極上パイロットが愛妻にご所望です
「嫉妬の嵐?」

 腑に落ちないような声がする。

「そうです。桜宮さんはモテるんですから」

 だいぶ敬語を使わず、口調がぎくしゃくせずに滑らかになってきている私だ。

「ずっと『桜宮さん』だな。……『朝陽』って呼べよ」

 私の口調は、桜宮さんにとって気に入らないみたいだ。

「すぐにはそんな馴れ馴れしく呼べませんっ。誰よりもモテるのはわかっていますよね?」

「まあな」

「もうっ! 自覚しているのなら、私のためだと思って内緒にしてくださいっ」

「……とりあえずわかった。着いたぞ」

 不服そうな声の桜宮さんは静かに車を停車させた。

「ありがとうございました。点心、とても美味しかったです。ごちそうさまでした」

 シートベルトを外し、運転席のほうへ身体を向けて頭を下げると、ドアの取っ手に手をかけた。

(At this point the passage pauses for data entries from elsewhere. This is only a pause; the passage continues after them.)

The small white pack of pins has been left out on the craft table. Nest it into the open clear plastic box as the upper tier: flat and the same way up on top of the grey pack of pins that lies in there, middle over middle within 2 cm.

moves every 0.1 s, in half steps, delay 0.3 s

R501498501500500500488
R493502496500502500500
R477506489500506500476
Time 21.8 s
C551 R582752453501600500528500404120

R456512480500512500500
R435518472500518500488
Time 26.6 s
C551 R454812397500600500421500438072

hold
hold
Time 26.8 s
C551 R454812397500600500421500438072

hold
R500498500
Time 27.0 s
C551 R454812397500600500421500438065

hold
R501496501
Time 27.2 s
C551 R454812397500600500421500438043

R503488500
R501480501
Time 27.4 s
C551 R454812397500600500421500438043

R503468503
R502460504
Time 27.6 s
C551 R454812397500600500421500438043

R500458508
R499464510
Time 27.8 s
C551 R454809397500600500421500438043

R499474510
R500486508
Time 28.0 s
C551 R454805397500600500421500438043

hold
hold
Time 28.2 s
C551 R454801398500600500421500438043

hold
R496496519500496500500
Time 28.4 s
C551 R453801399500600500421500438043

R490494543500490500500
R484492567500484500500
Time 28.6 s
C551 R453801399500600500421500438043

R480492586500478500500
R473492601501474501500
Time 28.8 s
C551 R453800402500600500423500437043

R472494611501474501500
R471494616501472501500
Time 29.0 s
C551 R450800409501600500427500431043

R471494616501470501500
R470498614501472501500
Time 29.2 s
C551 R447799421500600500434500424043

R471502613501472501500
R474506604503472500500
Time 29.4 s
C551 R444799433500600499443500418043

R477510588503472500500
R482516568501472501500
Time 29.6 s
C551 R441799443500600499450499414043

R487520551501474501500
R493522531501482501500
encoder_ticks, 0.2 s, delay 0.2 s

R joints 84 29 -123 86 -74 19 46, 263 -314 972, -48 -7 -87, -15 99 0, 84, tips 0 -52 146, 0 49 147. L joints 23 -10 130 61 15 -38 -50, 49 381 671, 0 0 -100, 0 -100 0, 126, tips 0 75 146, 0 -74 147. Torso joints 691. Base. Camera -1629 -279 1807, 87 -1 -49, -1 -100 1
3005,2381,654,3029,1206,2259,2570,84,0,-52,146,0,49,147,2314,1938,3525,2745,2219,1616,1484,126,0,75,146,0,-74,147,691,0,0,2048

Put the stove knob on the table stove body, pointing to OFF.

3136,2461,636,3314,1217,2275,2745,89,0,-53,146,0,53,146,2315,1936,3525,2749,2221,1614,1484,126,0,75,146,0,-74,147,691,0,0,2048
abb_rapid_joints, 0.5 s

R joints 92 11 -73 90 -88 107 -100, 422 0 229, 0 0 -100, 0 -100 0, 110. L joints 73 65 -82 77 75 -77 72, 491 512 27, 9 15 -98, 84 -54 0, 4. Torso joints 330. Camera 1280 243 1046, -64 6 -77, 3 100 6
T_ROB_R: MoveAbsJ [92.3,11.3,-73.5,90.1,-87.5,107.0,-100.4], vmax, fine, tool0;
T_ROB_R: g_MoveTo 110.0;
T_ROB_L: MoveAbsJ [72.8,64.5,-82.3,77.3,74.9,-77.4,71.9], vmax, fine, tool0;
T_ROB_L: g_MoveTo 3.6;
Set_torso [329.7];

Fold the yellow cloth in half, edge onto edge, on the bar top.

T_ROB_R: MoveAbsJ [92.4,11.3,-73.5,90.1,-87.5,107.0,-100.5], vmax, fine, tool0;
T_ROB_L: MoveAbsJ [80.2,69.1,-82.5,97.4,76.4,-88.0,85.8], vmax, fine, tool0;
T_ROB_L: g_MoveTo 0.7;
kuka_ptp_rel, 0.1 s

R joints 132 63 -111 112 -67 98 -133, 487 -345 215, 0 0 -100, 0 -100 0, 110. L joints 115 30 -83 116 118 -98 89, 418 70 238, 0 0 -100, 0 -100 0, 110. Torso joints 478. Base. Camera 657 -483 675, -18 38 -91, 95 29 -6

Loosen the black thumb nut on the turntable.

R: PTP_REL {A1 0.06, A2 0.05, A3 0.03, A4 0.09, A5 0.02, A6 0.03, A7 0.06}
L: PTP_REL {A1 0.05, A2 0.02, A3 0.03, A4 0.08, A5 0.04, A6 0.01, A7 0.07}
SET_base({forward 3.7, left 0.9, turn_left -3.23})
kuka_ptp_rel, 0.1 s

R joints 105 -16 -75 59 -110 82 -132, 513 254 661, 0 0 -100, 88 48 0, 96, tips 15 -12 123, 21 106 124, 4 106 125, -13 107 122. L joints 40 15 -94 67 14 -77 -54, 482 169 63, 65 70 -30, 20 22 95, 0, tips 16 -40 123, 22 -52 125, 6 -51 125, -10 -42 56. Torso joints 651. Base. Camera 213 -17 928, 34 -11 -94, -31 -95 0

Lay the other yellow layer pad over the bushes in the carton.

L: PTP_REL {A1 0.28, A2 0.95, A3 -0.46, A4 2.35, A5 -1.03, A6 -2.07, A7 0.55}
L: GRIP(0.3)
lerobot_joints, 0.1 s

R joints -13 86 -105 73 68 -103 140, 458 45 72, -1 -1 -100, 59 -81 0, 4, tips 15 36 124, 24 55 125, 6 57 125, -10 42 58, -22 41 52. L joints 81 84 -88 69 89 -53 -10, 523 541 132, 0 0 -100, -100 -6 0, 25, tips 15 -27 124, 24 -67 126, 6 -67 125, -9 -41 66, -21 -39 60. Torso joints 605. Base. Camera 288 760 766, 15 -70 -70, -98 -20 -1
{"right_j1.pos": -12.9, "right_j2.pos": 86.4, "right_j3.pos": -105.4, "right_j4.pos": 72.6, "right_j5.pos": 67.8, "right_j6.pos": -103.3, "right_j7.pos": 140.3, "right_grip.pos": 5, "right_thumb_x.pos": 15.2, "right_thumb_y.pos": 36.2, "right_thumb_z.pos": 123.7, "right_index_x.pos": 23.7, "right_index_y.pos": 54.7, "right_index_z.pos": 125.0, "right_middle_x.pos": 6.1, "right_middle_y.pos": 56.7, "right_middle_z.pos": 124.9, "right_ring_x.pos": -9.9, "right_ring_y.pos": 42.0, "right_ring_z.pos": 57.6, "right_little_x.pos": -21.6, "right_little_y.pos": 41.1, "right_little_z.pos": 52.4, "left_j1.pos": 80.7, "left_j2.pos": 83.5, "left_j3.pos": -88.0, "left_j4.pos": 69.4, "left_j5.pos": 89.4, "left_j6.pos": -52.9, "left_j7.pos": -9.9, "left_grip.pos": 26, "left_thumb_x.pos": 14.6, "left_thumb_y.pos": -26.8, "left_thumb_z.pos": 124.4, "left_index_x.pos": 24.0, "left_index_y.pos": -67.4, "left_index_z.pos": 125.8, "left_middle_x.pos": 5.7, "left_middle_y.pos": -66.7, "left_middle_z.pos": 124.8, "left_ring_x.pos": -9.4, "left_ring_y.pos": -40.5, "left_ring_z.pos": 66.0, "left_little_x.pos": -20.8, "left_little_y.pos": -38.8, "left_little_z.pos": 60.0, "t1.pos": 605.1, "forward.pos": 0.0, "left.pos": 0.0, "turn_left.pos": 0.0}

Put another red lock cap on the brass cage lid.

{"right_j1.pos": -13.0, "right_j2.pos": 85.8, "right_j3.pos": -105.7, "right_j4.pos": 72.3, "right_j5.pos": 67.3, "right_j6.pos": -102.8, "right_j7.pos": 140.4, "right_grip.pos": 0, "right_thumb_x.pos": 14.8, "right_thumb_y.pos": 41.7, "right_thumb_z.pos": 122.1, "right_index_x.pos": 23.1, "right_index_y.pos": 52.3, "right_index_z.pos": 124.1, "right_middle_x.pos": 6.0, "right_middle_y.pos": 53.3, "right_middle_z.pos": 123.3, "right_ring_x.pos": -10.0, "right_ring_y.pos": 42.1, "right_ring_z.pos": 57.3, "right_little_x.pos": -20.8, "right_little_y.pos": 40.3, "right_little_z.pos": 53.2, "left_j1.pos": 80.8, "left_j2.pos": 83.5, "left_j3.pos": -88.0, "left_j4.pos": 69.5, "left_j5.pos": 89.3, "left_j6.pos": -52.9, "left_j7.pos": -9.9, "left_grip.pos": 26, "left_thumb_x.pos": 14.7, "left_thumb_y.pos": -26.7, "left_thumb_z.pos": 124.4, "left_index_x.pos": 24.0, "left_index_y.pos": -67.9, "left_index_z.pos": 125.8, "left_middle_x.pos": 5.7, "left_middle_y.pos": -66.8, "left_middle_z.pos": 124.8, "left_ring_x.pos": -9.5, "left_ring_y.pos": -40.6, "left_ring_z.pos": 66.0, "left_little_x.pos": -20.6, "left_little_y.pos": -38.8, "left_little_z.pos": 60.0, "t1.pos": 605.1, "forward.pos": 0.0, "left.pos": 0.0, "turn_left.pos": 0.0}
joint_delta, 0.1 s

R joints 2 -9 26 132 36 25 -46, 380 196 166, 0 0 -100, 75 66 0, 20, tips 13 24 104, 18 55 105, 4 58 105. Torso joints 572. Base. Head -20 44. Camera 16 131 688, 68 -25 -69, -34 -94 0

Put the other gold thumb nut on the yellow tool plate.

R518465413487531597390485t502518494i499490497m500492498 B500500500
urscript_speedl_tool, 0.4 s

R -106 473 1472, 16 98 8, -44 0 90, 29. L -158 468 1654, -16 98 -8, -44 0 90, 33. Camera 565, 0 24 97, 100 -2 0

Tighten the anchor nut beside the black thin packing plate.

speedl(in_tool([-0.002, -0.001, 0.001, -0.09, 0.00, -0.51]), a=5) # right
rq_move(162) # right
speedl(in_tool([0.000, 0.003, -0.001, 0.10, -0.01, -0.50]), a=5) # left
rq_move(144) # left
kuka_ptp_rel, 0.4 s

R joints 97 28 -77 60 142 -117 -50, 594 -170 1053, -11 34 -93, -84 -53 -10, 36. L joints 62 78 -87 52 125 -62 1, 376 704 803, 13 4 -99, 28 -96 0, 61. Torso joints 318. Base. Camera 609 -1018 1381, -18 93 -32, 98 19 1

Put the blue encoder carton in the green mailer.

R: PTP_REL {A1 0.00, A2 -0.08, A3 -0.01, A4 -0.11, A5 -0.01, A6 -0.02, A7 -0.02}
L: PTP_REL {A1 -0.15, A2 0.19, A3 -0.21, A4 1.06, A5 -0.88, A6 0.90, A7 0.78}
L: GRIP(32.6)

 桜宮さんも車から降り、ズボンのポケットに片方の手を入れながら私のほうへやってくる。

 彼の姿に恋心が募り、別れたくないと思ってしまう自分がいることに気づく。

「……フライト、気をつけてくださいね」

「ああ。メッセージする。男を近づけるなよ」

「ええっ? 近づく奇特な男性は桜宮さんだけですよ」

 私はおかしくなって、口元に手を置いてクスッと笑った。